RSS Feeds with Go's text/template

đź“ť 2019-01-22T00:16:19Z

The blog is functional, but it’s missing features that improve reach and reader retention. Currently, readers must remember to visit the blog. That’s a tall order; We have to compete for their time and reading blogs is a low priority. Being able to display nudges where people spend their time is critical to winning some of their attention. Social media, newsletters, and RSS feeds are ways that we can fight for their attention.

In this post, we will look at a few different broadcasting techniques and implement an RSS feed. First, we will cover social media, newsletters, and RSS feeds. After narrowing in on RSS feeds, we will analyze an RSS feed’s XML document. Using Go’s text/template package we will create a template that renders an RSS feed for this blog.
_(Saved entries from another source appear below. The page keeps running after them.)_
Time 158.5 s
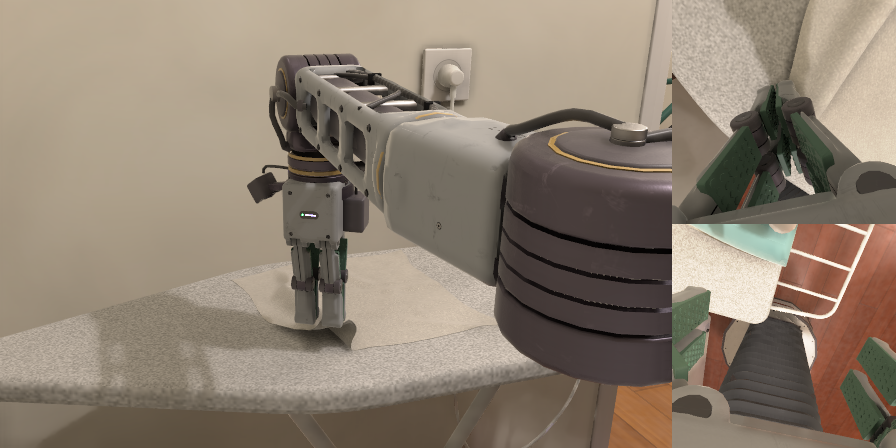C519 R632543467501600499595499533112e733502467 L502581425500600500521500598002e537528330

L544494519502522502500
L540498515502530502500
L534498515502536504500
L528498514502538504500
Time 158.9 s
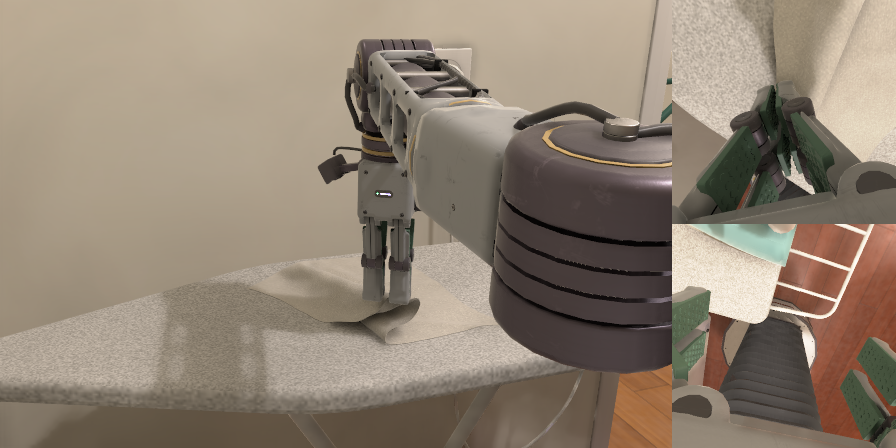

Lastly, we will look at the HTTP route handler that serves the document from GET /rss.xml.

Social Media

Social media has become critical in reaching many demographics/markets. I’ve been posting to Facebook, Twitter, and LinkedIn, with decent success. Most of the blog’s traffic comes from Twitter and Facebook, not direct links or search engines. With more posts and a little SEO work, hopefully, more traffic will be driven to the blog by Google, DuckDuckGo, Bing, and other search engines. In the short term, streamlining social media posts was the most impactful thing I could do.
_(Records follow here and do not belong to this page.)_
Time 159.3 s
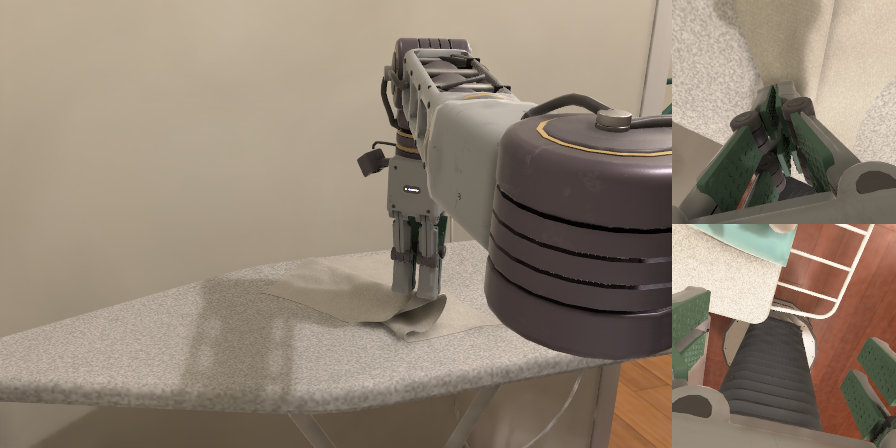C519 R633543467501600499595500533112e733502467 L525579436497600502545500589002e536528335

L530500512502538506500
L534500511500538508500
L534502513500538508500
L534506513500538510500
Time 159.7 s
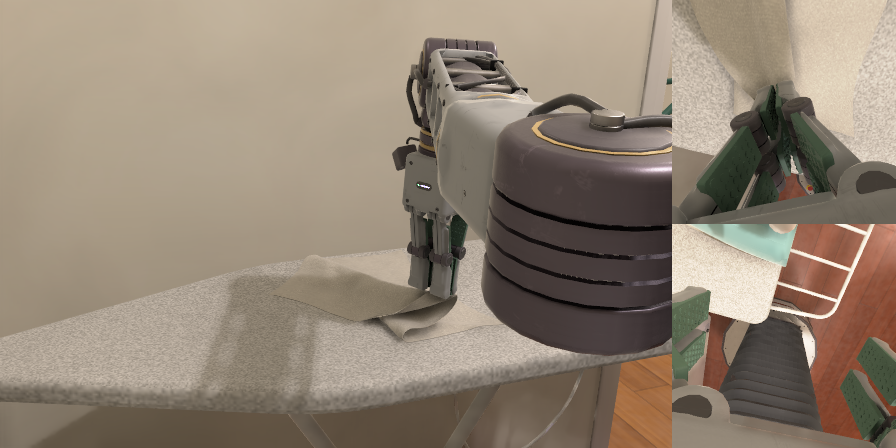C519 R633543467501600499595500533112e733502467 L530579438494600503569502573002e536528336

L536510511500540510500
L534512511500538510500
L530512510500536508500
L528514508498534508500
A couple weeks ago, I added Facebook’s Open Graph meta tags and Twitter’s card meta tag:

1<meta property="og:title" content="RSS Feeds with Go’s text/template">
2<meta property="og:description" content="The blog is functional, but it’s missing features that improve reach and reader retention. Currently, readers must remember to visit the blog. That’s a tall order; We have to compete for their time and reading blogs is a low priority. Being able to display nudges where people spend their time is critical to winning some of their attention. Social media, newsletters, and RSS feeds are ways that we can fight for their attention.">
3<meta property="og:url" content="https://test.pedanticorderliness.com/posts/basic_rss_feed">
4<meta name="twitter:card" content="summary_large_image">

The above is rendered into this HTML document’s head element using Go’s text/template package. More on the Go’s templating packages later. Rather than letting the social media providers guess at the key details of the post, we clearly define the values with meta tags. Now, when posting to Twitter, Facebook, or LinkedIn, the post will automatically contain the correct title, description, images (coming soon), and URI in the preview.

Newsletters

Newsletters are another great broadcast option, but take much more time to implement and maintain. There are a few major pieces - the sign-up form, CAN-SPAM compliance, writing the newsletter, and debugging templates. The sign-up form and CAN-SPAM compliance are not the most difficult part of sending newsletters. Free and paid services exist that will take most work implementing the sign-up processes and CAN-SPAN’s technical requirements off your hands. The bulk of the work is writting the newsletter, fighting with email templates, and debugging email client rendering issues. The template section of this article should help demystify templates a bit, which should be helpful when implementing email and other templates.

RSS Feeds

After a reader adds the feed to their RSS reader (native/mobile/web app or browser plugin), new posts will automatically showup in their RSS reader. You don’t have to do any additional work, like social media and newsletters. This technique has been around for a while, most of the RSS specifications are from the early 2000s. Despite RSS feed usage declining, it is still useful in reaching some demographics (IT workers and developers). If this blog were about something less technical, I would be more inclined to forgo RSS feeds.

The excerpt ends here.